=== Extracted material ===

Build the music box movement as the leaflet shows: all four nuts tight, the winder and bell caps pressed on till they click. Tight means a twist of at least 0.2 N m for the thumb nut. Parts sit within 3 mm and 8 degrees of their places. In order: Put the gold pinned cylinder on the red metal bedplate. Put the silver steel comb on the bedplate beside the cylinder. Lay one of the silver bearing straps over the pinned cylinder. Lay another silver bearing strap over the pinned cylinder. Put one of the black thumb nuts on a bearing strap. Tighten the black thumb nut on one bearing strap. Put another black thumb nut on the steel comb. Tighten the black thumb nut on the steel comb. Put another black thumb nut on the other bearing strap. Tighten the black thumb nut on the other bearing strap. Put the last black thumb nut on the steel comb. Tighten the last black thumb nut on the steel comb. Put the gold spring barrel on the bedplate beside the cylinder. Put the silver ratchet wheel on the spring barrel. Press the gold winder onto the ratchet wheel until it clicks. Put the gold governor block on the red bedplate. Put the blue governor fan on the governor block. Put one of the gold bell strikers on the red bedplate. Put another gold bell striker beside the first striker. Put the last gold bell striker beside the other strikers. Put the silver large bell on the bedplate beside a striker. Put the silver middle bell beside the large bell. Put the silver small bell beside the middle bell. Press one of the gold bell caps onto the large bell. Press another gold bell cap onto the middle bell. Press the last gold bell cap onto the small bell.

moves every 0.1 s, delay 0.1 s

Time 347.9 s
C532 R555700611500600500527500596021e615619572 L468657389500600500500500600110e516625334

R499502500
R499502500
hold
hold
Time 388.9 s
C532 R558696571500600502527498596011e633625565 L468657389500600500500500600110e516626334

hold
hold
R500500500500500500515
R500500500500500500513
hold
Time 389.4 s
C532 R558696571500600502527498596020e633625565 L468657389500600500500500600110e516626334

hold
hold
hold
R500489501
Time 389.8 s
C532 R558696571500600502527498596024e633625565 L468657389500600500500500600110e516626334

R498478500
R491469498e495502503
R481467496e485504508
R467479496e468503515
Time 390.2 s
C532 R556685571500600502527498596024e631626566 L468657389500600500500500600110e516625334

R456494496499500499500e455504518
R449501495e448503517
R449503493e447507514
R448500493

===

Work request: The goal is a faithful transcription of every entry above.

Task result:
Build the music box movement as the leaflet shows: all four nuts tight, the winder and bell caps pressed on till they click. Tight means a twist of at least 0.2 N m for the thumb nut. Parts sit within 3 mm and 8 degrees of their places. In order: Put the gold pinned cylinder on the red metal bedplate. Put the silver steel comb on the bedplate beside the cylinder. Lay one of the silver bearing straps over the pinned cylinder. Lay another silver bearing strap over the pinned cylinder. Put one of the black thumb nuts on a bearing strap. Tighten the black thumb nut on one bearing strap. Put another black thumb nut on the steel comb. Tighten the black thumb nut on the steel comb. Put another black thumb nut on the other bearing strap. Tighten the black thumb nut on the other bearing strap. Put the last black thumb nut on the steel comb. Tighten the last black thumb nut on the steel comb. Put the gold spring barrel on the bedplate beside the cylinder. Put the silver ratchet wheel on the spring barrel. Press the gold winder onto the ratchet wheel until it clicks. Put the gold governor block on the red bedplate. Put the blue governor fan on the governor block. Put one of the gold bell strikers on the red bedplate. Put another gold bell striker beside the first striker. Put the last gold bell striker beside the other strikers. Put the silver large bell on the bedplate beside a striker. Put the silver middle bell beside the large bell. Put the silver small bell beside the middle bell. Press one of the gold bell caps onto the large bell. Press another gold bell cap onto the middle bell. Press the last gold bell cap onto the small bell.

moves every 0.1 s, delay 0.1 s

Time 347.9 s
C532 R555700611500600500527500596021e615619572 L468657389500600500500500600110e516625334

R499502500
R499502500
hold
hold
Time 388.9 s
C532 R558696571500600502527498596011e633625565 L468657389500600500500500600110e516626334

hold
hold
R500500500500500500515
R500500500500500500513
hold
Time 389.4 s
C532 R558696571500600502527498596020e633625565 L468657389500600500500500600110e516626334

hold
hold
hold
R500489501
Time 389.8 s
C532 R558696571500600502527498596024e633625565 L468657389500600500500500600110e516626334

R498478500
R491469498e495502503
R481467496e485504508
R467479496e468503515
Time 390.2 s
C532 R556685571500600502527498596024e631626566 L468657389500600500500500600110e516625334

R456494496499500499500e455504518
R449501495e448503517
R449503493e447507514
R448500493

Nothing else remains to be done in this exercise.